California Tackles Runaway Hospital Pricing
The state’s competitive experiment, being watched by both the public and private sectors, has dropped the cost of health care without sacrificing quality.
America has the highest health-care costs in the world, and nothing illustrates the problem more clearly than the irrational world of hospital pricing, where the same service with the same outcome can vary exponentially in cost. But the state of California has brought some clarity to this issue, and the rest of the country—both the public and private sectors—is taking notice.
In 2008-2009, executives with the California Public Employees’ Retirement System (CalPERS), which manages the nation’s largest pension and health benefits program, drilled down to find the biggest health-care cost drivers. Given the average ages of their 1.3 million members, arthritis was predictably high on the list. “We dug into it a little more and saw that price variation among hospitals for [single-joint replacement] surgery varied from about $15,000 to around $100,000, with the same outcomes,” says Ann Boynton, deputy executive officer for CalPERS Benefit Programs Policy and Planning. “There really was no excuse for that variation in pricing.”
So CalPERS asked Anthem Blue Cross, its health insurance carrier, to find a better approach. Analyzing data from hospitals throughout the state, Anthem settled on an average price of $30,000 for single knee and hip replacement. The group identified hospitals—from large medical centers to smaller community hospitals—in each of the state’s 58 counties that could meet both that price point and geographic demand. Beginning in 2011, CalPERS told members that if they went to these approved centers, insurance would cover it all, save for the usual 20 percent coinsurance. If they didn’t, members had to pay the difference.

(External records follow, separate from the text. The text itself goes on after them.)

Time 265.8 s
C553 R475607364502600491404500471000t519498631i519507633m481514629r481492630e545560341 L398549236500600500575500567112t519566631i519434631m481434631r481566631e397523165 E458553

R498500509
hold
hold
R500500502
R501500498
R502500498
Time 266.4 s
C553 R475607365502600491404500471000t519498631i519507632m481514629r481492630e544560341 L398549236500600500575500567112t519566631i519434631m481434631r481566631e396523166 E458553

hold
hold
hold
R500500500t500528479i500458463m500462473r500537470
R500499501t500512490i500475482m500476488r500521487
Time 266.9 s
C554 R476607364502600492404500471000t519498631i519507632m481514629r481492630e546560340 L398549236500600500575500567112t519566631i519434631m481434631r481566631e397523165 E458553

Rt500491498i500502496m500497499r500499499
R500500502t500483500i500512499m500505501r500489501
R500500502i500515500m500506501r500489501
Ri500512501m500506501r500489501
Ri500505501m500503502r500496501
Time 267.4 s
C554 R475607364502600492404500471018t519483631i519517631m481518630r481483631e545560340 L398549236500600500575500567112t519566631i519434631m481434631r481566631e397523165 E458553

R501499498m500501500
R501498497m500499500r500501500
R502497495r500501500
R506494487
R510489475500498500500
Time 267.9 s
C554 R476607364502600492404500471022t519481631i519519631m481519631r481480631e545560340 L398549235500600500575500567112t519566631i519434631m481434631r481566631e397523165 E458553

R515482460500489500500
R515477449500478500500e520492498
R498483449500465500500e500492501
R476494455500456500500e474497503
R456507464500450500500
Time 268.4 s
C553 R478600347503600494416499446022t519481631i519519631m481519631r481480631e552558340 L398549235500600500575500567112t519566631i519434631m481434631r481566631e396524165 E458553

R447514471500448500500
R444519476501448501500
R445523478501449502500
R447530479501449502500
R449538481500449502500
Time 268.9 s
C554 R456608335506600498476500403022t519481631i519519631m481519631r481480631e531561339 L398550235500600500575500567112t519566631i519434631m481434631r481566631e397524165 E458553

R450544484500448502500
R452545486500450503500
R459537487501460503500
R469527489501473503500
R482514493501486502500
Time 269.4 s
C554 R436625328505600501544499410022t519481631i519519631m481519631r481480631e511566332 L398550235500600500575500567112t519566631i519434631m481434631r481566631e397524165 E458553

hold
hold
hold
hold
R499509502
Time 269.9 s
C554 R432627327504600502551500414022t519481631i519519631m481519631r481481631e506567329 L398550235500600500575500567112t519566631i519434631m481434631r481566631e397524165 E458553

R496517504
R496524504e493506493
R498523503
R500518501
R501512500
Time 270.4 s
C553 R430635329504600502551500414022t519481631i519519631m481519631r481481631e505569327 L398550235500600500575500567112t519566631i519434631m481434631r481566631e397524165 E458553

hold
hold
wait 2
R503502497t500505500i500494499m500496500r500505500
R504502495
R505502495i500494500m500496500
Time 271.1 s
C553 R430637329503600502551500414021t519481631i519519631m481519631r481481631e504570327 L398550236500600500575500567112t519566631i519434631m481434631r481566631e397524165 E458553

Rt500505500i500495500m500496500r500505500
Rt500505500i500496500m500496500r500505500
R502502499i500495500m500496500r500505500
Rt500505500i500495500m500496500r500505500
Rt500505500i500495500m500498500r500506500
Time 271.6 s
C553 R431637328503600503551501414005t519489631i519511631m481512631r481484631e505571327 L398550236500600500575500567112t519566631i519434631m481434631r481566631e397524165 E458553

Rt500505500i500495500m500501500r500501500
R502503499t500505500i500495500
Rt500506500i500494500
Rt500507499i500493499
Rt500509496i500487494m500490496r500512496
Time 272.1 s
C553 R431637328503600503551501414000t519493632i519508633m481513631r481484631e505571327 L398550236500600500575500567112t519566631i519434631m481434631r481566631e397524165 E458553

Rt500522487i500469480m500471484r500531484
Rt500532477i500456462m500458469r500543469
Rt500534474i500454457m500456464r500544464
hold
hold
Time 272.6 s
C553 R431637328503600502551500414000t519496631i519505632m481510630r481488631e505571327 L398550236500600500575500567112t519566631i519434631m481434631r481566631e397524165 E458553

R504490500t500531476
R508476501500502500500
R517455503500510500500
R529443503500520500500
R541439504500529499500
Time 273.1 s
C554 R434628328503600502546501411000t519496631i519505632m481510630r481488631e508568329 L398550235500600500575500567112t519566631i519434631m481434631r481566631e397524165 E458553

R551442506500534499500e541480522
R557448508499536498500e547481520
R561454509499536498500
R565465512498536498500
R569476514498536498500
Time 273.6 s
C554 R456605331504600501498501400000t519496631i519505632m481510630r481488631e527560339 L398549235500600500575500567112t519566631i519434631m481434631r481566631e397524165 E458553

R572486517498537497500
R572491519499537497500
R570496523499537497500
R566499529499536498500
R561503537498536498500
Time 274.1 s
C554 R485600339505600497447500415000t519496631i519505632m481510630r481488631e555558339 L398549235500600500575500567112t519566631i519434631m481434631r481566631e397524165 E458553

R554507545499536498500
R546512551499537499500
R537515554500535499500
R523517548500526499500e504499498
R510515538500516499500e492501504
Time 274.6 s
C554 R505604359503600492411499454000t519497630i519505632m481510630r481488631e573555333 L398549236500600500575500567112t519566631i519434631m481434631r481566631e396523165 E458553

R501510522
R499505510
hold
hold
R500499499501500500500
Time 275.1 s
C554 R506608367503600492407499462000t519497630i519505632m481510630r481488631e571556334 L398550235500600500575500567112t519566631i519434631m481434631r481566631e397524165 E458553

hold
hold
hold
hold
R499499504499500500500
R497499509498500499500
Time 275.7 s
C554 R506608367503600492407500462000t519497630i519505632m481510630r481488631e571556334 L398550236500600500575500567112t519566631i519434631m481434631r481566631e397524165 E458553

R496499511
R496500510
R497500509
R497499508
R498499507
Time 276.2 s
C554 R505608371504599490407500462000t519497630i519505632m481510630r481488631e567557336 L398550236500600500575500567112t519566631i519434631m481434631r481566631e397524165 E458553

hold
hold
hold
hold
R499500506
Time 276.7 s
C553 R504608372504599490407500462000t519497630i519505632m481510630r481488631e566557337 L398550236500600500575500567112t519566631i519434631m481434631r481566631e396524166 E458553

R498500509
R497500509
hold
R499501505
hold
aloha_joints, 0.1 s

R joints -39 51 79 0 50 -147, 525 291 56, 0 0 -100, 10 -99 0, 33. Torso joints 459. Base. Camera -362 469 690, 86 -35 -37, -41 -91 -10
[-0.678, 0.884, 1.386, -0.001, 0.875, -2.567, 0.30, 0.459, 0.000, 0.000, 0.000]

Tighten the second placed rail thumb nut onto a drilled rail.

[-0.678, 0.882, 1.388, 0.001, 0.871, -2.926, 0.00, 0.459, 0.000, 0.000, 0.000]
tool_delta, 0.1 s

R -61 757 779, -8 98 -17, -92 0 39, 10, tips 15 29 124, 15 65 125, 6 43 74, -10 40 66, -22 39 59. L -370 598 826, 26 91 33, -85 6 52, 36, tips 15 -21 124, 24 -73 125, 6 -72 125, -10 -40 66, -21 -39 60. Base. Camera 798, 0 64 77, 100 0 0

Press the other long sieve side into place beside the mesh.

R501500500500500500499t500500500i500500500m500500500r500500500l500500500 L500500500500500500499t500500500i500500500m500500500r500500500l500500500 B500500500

How did it work? The average amount Anthem paid to hospitals for a joint replacement dropped from $34,742 to $25,611, an overall savings of about $5.5 million during 2011 and 2012, with no loss of quality. Yes, that represents barely a drop in California’s overall $6.6 billion annual health insurance bucket. But the modest savings has led to a more significant revelation: Pricing is not tied to quality, says Boynton. In fact, that’s the problem. It’s still not clear what pricing is linked to. “We want to find things that are market-changing,” she says, “so the people of California can change behavior in a positive direction. That’s an important aspect of what we do as a government purchaser.”
As with any market-changer, there was pushback. Members expressed concern that their doctors didn’t have admitting privileges in the program hospitals or that they would have to travel farther. But no one was concerned enough, Boynton says, that they opted to pay the difference. “We think this was successful because now people had real skin in the game.”
Surgeons were surprised to learn the wide differences in hospital costs. “They knew what they got paid but not what the hospitals are charging,” she says. “This was a good example of shining a light into a dark corner.”
For other states or localities looking at competitive pricing models, Boynton says that “your plan partner is crucial for success. Anthem’s willingness to participate was very instrumental.” Communication with members is also critical. “You don’t want people getting shocking, horrifying medical bills out of the blue,” she says. “Preauthorization intervention—so members are well informed as they move into this kind of process—you can’t underestimate how important that is.”
Be prepared for serious blowback from high-priced hospitals too. “We had some fairly irritated hospital CEOs,” she says. The upside, though, is that the prices they charged for hip replacements also declined dramatically, from an average of $43,308 in 2010 to $27,149 in 2012.
Funny how competition works. “Government’s ability to find ways to change the economic dynamics by forcing change,” says Boynton, “is incredibly important.”